- Karoola
- Coordinates: 41°14′31″S 147°08′47″E﻿ / ﻿41.2419°S 147.1465°E
- Population: 318 (2016 census)
- Postcode(s): 7267
- Location: 26 km (16 mi) N of Launceston
- LGA(s): Launceston
- Region: Northern Tasmania
- State electorate(s): Bass
- Federal division(s): Bass
Localities around Karoola:
| Lower Turners Marsh | Lower Turners Marsh, Bangor | Lilydale |
| Mount Direction | Karoola | Lalla |
| Mount Direction | Turners Marsh, Underwood | Underwood |

= Karoola, Tasmania =

Karoola is a rural locality and town in the local government area of Launceston, in the Northern region of Tasmania.
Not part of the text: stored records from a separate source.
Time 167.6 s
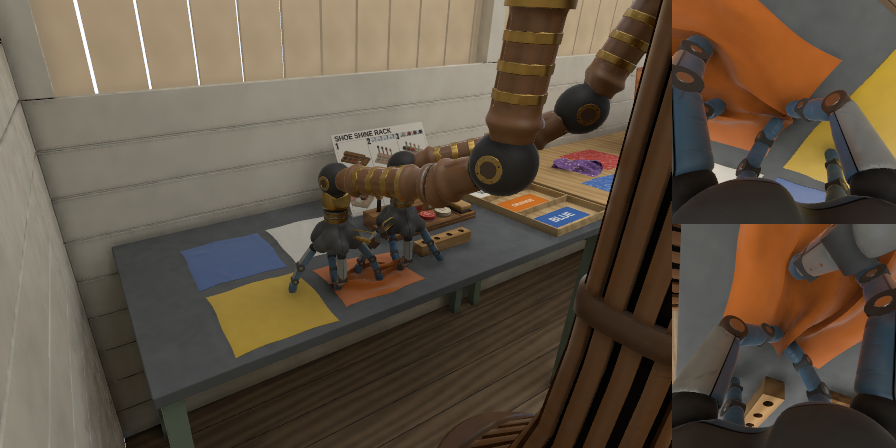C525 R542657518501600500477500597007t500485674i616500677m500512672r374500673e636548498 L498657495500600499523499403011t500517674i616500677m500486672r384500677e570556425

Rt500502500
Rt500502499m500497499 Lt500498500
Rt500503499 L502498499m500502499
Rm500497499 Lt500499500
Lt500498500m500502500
It is located about 26 km north of the city of Launceston. The 2016 census determined a population of 318 for the state suburb of Karoola.

==History==
Prior to 1900 the area was called Turners Marsh Lower. Karoola is the Aboriginal name for Pipers River. The locality was gazetted in 1963.

During World War I, a requisitioned hospital ship was named after the town.

==Geography==
Pipers River flows through the locality from south-east to north. It also forms a small part of the southern boundary and a section of the northern boundary.

==Road infrastructure==
The B83 route (Pipers River Road) enters from the south and runs through to the north before exiting, where it follows the northern boundary for a short distance. Route C811 (Second River Road / Bangor Road) enters from the east and exits to the north. Route C823 (Karoola Road / Brown Mountain Road) starts at an intersection with B83 and runs south-east through the village of Karoola before exiting. Route C822 (Layla Road) starts at an intersection with C823 and exits to the east.